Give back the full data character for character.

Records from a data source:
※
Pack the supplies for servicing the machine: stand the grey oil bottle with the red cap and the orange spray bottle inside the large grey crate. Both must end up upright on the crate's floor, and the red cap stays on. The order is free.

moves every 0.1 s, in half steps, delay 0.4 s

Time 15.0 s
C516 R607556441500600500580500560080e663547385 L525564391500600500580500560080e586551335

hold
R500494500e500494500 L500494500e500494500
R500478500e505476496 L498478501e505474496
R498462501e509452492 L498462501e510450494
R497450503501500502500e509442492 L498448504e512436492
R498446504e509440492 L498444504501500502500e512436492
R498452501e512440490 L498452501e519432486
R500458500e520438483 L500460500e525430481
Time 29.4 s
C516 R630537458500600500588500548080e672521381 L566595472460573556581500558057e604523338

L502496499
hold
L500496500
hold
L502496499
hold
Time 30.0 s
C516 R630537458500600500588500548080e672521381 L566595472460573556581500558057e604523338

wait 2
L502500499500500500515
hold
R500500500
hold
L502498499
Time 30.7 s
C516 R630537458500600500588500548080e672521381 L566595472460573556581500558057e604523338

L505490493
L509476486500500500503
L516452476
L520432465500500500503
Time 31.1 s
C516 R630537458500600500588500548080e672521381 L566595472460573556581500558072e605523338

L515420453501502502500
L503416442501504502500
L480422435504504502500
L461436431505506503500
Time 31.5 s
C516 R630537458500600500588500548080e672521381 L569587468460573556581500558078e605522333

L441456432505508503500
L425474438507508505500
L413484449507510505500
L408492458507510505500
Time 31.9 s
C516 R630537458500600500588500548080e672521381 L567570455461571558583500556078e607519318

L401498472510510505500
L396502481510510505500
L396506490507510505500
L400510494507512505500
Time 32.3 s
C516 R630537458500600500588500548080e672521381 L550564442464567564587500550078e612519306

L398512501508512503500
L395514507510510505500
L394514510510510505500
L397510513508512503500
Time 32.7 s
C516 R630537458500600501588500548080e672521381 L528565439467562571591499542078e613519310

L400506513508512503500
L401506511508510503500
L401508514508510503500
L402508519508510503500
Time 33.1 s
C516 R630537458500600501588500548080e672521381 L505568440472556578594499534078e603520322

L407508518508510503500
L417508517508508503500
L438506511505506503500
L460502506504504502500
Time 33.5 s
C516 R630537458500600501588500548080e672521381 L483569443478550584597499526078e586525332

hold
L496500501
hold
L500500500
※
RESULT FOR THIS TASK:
Pack the supplies for servicing the machine: stand the grey oil bottle with the red cap and the orange spray bottle inside the large grey crate. Both must end up upright on the crate's floor, and the red cap stays on. The order is free.

moves every 0.1 s, in half steps, delay 0.4 s

Time 15.0 s
C516 R607556441500600500580500560080e663547385 L525564391500600500580500560080e586551335

hold
R500494500e500494500 L500494500e500494500
R500478500e505476496 L498478501e505474496
R498462501e509452492 L498462501e510450494
R497450503501500502500e509442492 L498448504e512436492
R498446504e509440492 L498444504501500502500e512436492
R498452501e512440490 L498452501e519432486
R500458500e520438483 L500460500e525430481
Time 29.4 s
C516 R630537458500600500588500548080e672521381 L566595472460573556581500558057e604523338

L502496499
hold
L500496500
hold
L502496499
hold
Time 30.0 s
C516 R630537458500600500588500548080e672521381 L566595472460573556581500558057e604523338

wait 2
L502500499500500500515
hold
R500500500
hold
L502498499
Time 30.7 s
C516 R630537458500600500588500548080e672521381 L566595472460573556581500558057e604523338

L505490493
L509476486500500500503
L516452476
L520432465500500500503
Time 31.1 s
C516 R630537458500600500588500548080e672521381 L566595472460573556581500558072e605523338

L515420453501502502500
L503416442501504502500
L480422435504504502500
L461436431505506503500
Time 31.5 s
C516 R630537458500600500588500548080e672521381 L569587468460573556581500558078e605522333

L441456432505508503500
L425474438507508505500
L413484449507510505500
L408492458507510505500
Time 31.9 s
C516 R630537458500600500588500548080e672521381 L567570455461571558583500556078e607519318

L401498472510510505500
L396502481510510505500
L396506490507510505500
L400510494507512505500
Time 32.3 s
C516 R630537458500600500588500548080e672521381 L550564442464567564587500550078e612519306

L398512501508512503500
L395514507510510505500
L394514510510510505500
L397510513508512503500
Time 32.7 s
C516 R630537458500600501588500548080e672521381 L528565439467562571591499542078e613519310

L400506513508512503500
L401506511508510503500
L401508514508510503500
L402508519508510503500
Time 33.1 s
C516 R630537458500600501588500548080e672521381 L505568440472556578594499534078e603520322

L407508518508510503500
L417508517508508503500
L438506511505506503500
L460502506504504502500
Time 33.5 s
C516 R630537458500600501588500548080e672521381 L483569443478550584597499526078e586525332

hold
L496500501
hold
L500500500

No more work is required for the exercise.